From a revenue and yield management perspective, examining service hours and seating capacity allows for an assessment of operational efficiency and the identification of potential areas for optimisation. By tracking service hours in relation to revenue and consumer demand patterns, analysts can evaluate staffing levels, opening hours, and the impact of service efficiency on customer satisfaction. This approach enables targeted adjustments in resource allocation and operational practices, leading to improved revenue and profit performance.

Additionally, alongside the preferred RevPASH formula presentation, analysts should also consider incorporating seat utilisation or seat churn ratios for the service period to further enhance their decision-making capabilities. Analysing seat utilisation, which measures the number of times a seat is turned over or occupied by different customers during a defined service period, provides valuable insights into demand patterns, customer behaviour, and operational efficiencies. A decline in seat utilisation may indicate decreased customer demand, service quality issues, or inefficiencies in meal preparation times and/or table turnover times. Conversely, an increase in seat utilisation could suggest opportunities for expansion, further optimised seating arrangements, or menu price adjustments. By focusing on seat utilisation in conjunction with RevPASH, analysts can identify and address areas of opportunity for improvement that directly impact revenue and profit performance.

The seat utilisation ratio is calculated as follows:
Seat Utilisation Ratio: (Total Customers over the service period / Capacity): (Capacity / Capacity)

This provides insights into the utilisation of individual seats during a service period, offering a comprehensive understanding of demand patterns, menu design and operational efficiencies. There are other influences and strategic levers that impact restaurant revenue and profit generation, such as, but not limited to, menu design, menu pricing (including psychological pricing strategies and dynamic menu pricing), food cost ratios, menu item contribution margins, and data collection quality.

As a first step towards data collection and building up comparison data, it is recommended to disaggregate the number of seats and service hours in the RevPASH formula, so analysts can gain a deeper understanding of the impact of these two drivers and strategic levers, while keeping a close eye on any changes, anomalies, or errors.

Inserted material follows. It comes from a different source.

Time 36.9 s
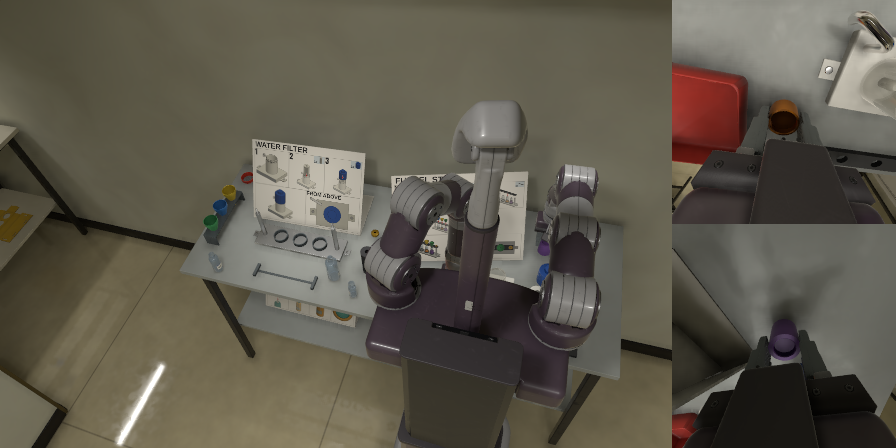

Both the common formula presentation and the preferred formula presentation suggested in the article result in the same answer, and all good analysts should be able to drill down and detect any underlying changes regardless of which version they use. However, the preferred approach highlighted in this article allows for a more targeted and consistent focus on two changing variables and increases the usefulness of the metric when comparing data trends over time, consequently aiding more informed decision-making, and reducing the risk of oversight.

By presenting the RevPASH formula as REVPASH = (Total Service Revenue / Number of Service Hours) / Number of Seats and incorporating seat utilisation or seat churn ratios, analysts can effectively make data-driven decisions to improve restaurant revenue and profit performance.